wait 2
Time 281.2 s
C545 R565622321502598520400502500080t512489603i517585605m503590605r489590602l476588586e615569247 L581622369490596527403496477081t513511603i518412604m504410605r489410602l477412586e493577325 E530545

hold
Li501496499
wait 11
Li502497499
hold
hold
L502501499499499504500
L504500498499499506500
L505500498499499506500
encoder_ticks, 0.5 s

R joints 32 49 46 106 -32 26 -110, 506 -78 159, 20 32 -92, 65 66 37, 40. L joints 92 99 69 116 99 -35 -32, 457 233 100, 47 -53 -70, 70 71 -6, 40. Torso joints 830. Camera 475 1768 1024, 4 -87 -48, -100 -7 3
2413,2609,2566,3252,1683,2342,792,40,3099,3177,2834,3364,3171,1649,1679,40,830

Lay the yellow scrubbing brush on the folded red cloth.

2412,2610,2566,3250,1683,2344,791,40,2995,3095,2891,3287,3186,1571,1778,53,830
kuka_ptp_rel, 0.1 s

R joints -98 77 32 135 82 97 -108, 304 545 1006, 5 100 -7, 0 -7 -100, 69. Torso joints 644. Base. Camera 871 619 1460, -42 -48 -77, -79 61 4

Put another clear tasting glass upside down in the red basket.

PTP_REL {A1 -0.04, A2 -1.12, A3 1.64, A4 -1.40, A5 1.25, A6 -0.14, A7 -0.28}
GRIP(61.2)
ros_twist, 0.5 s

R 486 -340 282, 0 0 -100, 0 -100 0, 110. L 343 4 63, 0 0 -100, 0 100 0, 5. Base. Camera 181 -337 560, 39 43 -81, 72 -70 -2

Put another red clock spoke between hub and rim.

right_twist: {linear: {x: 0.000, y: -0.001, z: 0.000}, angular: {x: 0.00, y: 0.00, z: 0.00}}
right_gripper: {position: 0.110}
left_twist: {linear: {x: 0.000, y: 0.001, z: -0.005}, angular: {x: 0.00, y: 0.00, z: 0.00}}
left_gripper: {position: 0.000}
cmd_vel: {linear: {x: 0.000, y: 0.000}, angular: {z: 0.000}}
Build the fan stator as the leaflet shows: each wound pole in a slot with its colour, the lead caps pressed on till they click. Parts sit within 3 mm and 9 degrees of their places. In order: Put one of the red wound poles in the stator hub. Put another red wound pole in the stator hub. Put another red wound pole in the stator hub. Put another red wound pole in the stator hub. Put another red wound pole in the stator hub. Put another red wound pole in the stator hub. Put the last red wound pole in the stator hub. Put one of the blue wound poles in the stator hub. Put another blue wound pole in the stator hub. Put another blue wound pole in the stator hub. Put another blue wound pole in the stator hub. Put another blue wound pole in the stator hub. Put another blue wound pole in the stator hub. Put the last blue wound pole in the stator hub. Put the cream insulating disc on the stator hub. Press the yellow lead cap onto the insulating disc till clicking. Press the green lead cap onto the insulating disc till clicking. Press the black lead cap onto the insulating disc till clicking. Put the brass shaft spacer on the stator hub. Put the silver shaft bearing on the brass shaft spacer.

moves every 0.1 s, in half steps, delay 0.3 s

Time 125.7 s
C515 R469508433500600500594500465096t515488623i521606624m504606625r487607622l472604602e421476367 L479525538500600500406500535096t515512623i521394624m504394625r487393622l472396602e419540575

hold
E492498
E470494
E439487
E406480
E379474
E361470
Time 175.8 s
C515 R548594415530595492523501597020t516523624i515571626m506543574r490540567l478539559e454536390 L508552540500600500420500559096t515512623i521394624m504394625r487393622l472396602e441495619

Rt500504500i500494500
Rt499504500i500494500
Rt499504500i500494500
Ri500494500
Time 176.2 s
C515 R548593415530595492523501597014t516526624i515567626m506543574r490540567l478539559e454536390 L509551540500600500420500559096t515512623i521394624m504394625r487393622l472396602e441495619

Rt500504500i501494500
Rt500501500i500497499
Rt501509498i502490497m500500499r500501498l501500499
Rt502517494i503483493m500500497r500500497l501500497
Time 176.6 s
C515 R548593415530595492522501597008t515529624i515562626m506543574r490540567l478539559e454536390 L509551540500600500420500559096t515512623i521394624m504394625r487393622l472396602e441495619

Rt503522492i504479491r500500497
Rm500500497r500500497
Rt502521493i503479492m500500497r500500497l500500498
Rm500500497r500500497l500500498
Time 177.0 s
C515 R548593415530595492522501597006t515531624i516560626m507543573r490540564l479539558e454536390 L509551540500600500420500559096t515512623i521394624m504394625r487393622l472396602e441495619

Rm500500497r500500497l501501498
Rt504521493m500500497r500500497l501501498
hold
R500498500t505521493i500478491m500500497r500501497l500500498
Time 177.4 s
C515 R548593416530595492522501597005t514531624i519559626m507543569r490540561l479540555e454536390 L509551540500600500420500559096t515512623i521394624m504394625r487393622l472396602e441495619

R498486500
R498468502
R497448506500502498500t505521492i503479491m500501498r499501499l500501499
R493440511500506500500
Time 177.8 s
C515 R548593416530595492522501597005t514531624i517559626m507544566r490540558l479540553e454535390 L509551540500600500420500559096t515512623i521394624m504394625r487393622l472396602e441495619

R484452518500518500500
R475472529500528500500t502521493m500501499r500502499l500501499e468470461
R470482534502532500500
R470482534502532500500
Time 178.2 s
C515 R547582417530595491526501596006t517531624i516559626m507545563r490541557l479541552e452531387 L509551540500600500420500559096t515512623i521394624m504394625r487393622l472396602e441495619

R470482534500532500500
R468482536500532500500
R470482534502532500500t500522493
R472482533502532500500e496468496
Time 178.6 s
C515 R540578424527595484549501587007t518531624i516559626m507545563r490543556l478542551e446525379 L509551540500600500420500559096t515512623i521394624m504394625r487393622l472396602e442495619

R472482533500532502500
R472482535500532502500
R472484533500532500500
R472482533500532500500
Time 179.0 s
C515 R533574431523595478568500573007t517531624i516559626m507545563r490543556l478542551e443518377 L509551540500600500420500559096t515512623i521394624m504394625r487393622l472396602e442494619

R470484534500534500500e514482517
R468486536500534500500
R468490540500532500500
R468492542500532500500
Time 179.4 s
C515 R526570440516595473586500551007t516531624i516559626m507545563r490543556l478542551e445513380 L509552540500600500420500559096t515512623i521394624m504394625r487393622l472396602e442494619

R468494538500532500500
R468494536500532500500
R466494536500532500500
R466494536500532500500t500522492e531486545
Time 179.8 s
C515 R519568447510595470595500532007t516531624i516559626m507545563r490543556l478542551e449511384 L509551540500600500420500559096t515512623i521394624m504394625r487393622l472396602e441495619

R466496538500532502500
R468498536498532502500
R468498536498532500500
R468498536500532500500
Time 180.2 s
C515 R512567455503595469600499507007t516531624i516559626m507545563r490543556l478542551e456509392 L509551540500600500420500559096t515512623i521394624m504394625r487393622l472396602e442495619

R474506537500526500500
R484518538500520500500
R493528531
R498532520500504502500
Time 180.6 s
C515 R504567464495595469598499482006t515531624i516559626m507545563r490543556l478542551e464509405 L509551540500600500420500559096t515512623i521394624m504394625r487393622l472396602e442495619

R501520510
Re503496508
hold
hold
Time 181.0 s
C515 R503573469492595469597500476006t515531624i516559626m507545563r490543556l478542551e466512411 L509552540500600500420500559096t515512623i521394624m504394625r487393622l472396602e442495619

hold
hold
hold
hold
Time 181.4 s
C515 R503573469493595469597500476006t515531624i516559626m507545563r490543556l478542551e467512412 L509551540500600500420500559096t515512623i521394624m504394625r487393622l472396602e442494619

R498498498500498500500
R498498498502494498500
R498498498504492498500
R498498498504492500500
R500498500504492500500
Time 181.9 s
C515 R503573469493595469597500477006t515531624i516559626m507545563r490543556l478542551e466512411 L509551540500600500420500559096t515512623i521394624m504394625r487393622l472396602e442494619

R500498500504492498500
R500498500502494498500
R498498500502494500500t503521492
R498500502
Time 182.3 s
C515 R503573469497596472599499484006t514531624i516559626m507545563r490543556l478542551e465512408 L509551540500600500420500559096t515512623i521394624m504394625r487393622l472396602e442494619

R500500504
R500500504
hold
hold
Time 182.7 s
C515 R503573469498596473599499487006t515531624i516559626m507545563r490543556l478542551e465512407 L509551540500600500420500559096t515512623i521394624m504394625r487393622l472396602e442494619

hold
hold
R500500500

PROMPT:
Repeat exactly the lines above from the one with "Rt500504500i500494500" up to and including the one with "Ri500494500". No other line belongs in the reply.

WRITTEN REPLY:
Rt500504500i500494500
Rt499504500i500494500
Rt499504500i500494500
Ri500494500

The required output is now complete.